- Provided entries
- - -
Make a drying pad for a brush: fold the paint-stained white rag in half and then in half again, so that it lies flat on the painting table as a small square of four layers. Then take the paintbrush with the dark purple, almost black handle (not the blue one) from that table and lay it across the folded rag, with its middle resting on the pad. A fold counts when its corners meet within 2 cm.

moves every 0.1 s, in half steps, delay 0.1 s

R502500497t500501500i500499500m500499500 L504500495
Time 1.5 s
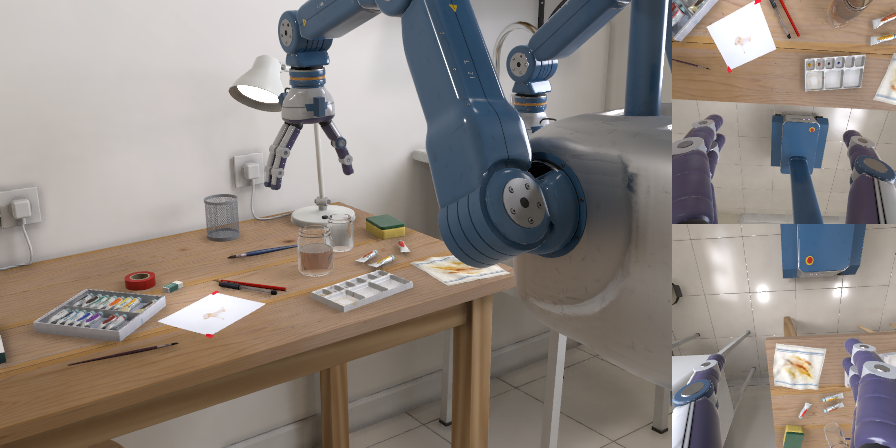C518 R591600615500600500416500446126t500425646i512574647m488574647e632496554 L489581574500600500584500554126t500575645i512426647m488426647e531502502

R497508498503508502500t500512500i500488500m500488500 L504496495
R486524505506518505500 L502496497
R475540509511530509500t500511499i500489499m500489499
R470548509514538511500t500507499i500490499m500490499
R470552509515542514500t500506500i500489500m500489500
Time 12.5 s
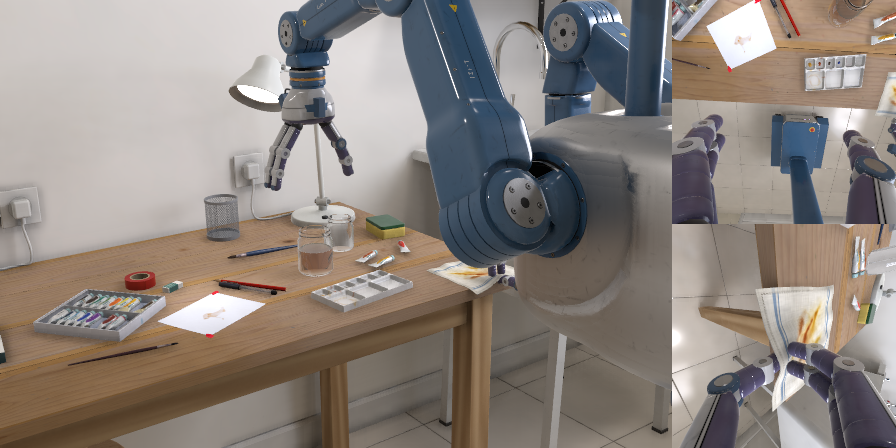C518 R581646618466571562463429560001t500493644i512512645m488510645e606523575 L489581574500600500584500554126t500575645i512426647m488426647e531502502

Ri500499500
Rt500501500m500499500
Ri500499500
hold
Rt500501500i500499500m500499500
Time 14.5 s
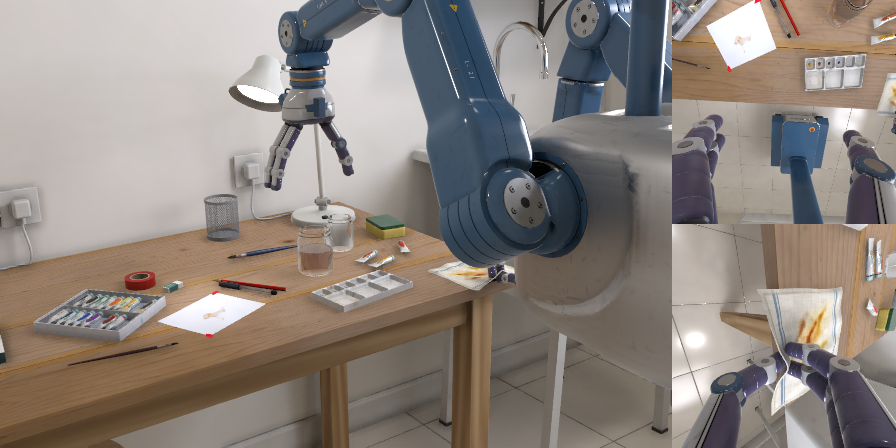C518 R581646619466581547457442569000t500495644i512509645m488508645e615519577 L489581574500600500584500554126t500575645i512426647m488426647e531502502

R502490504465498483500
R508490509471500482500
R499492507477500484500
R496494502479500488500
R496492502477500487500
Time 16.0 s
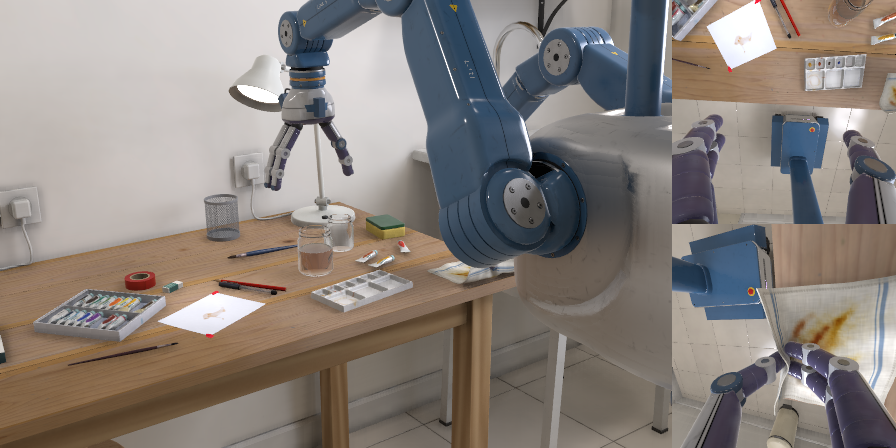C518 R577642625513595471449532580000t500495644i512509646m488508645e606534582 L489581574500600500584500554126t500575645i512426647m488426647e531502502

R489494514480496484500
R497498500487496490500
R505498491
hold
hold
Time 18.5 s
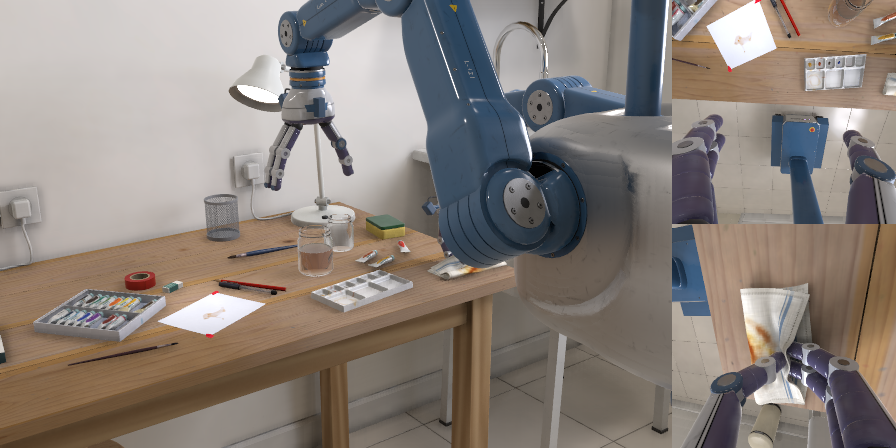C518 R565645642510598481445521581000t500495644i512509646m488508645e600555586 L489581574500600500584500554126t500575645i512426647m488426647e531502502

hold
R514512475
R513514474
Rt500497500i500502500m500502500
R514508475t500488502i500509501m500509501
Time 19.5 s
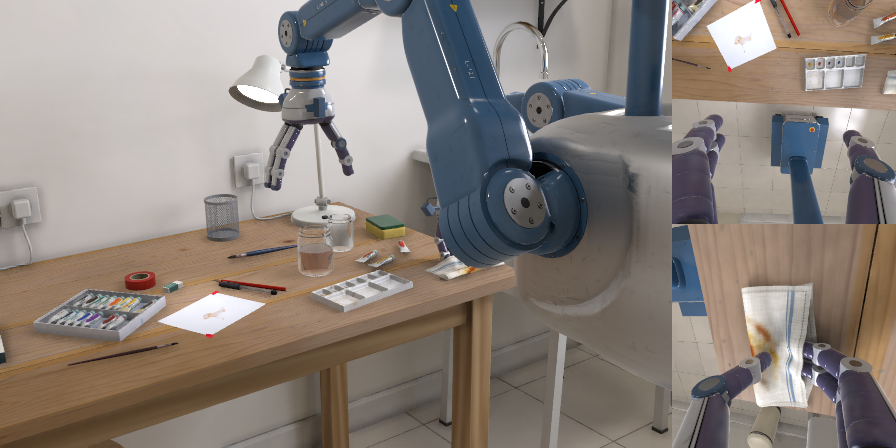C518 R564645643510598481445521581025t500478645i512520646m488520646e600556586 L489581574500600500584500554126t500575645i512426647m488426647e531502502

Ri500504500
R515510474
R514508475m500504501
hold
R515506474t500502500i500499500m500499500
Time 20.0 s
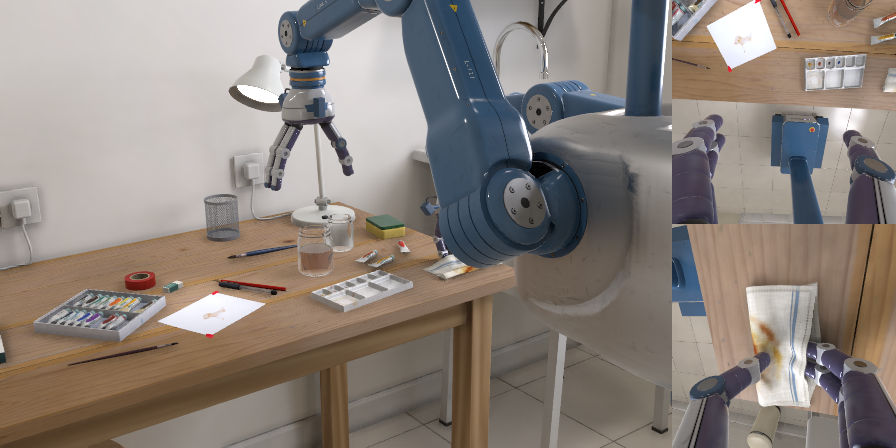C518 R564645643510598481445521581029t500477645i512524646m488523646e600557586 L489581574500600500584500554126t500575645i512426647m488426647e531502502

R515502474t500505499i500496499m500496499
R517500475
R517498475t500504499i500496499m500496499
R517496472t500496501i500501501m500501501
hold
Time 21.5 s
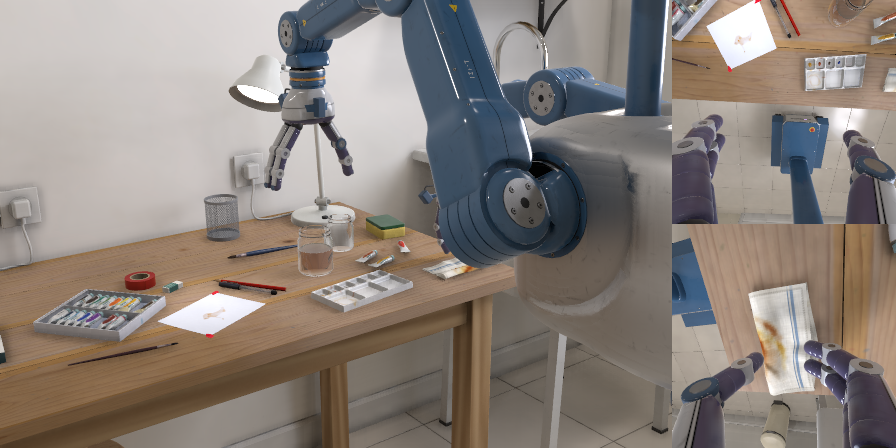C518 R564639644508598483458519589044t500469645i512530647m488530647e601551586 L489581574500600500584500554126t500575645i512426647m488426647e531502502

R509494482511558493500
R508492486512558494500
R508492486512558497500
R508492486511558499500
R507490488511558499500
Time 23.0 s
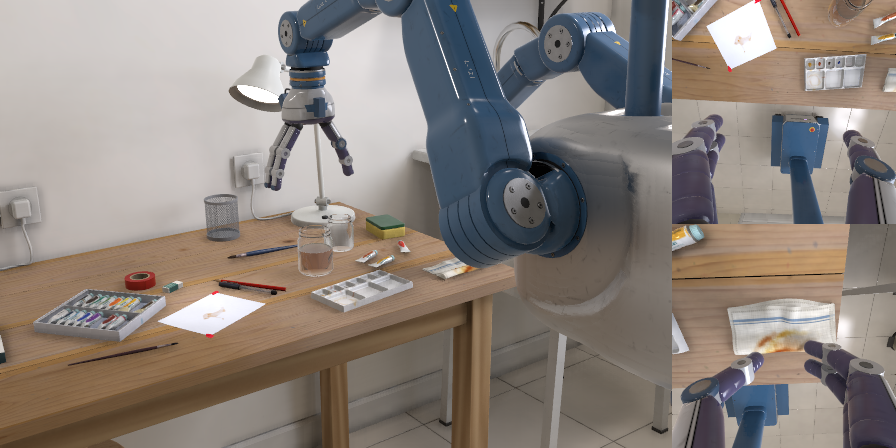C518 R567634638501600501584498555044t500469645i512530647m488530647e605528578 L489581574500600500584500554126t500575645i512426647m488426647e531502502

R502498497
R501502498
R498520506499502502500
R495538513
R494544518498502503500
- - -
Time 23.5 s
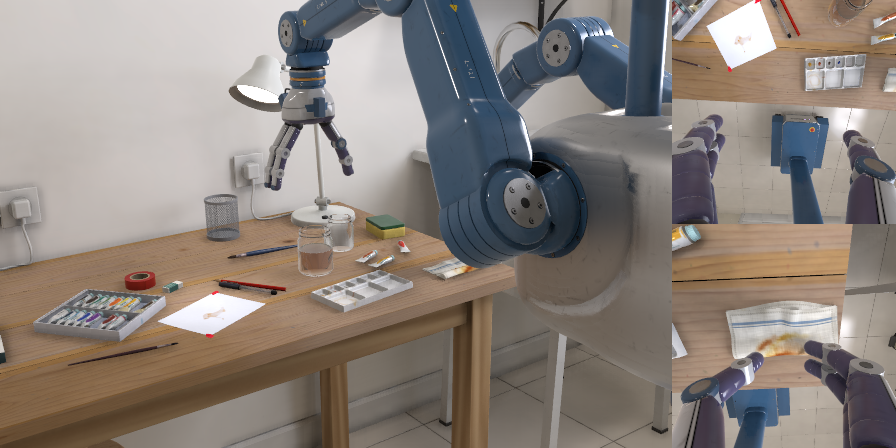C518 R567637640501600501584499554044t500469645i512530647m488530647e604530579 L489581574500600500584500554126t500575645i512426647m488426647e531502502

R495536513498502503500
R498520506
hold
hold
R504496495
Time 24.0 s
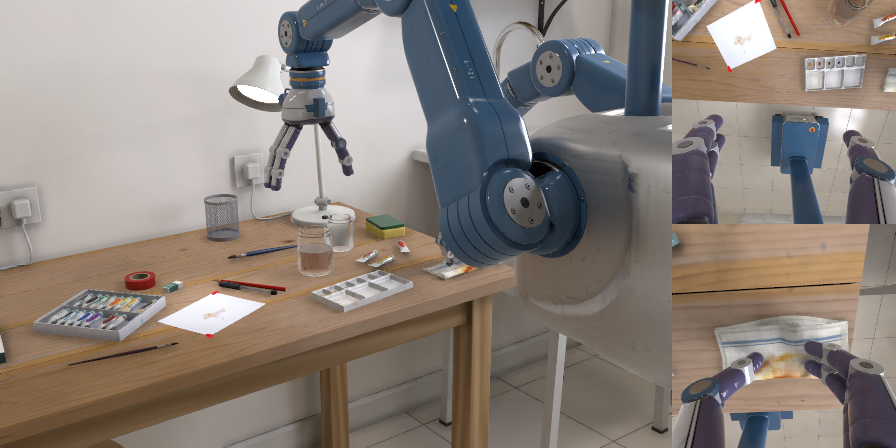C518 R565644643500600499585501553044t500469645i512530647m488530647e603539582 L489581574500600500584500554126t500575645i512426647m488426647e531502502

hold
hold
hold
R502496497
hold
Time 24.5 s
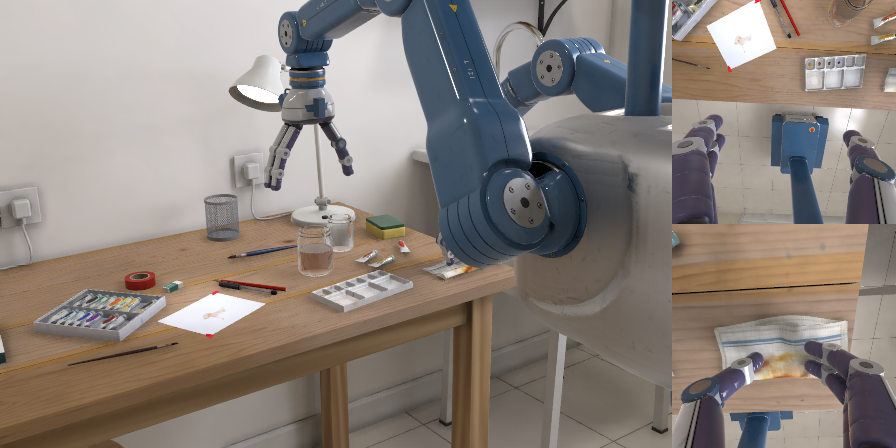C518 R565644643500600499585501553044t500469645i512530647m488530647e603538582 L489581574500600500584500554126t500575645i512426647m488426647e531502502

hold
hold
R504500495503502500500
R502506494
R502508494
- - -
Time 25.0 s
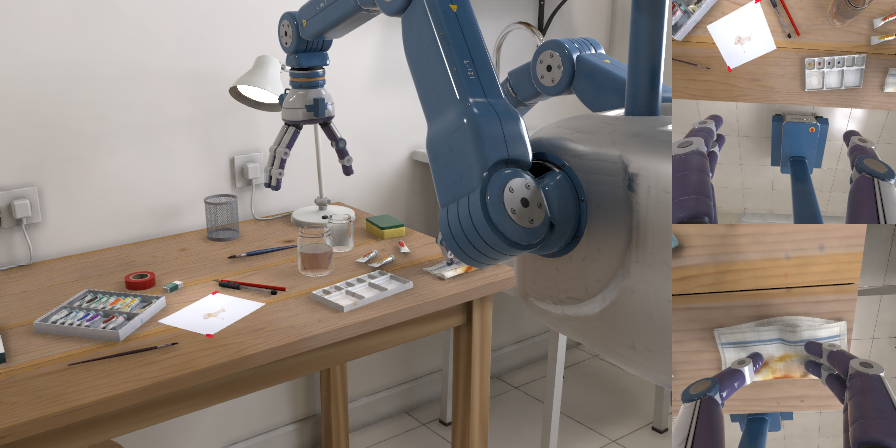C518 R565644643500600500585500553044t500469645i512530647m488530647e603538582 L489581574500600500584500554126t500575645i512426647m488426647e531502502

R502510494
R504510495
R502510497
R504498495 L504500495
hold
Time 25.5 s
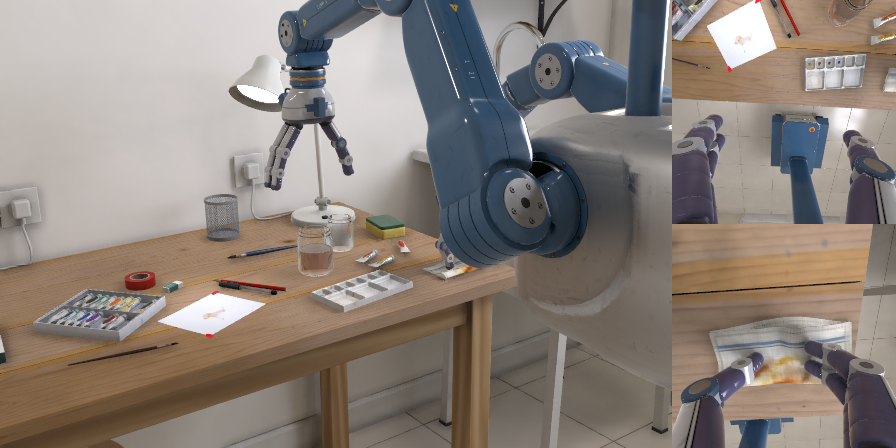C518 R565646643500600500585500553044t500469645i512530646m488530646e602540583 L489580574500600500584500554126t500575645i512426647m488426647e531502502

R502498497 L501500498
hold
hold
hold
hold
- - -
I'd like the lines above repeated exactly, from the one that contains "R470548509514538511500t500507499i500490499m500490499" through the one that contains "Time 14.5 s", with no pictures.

R470548509514538511500t500507499i500490499m500490499
R470552509515542514500t500506500i500489500m500489500
Time 12.5 s
C518 R581646618466571562463429560001t500493644i512512645m488510645e606523575 L489581574500600500584500554126t500575645i512426647m488426647e531502502

Ri500499500
Rt500501500m500499500
Ri500499500
hold
Rt500501500i500499500m500499500
Time 14.5 s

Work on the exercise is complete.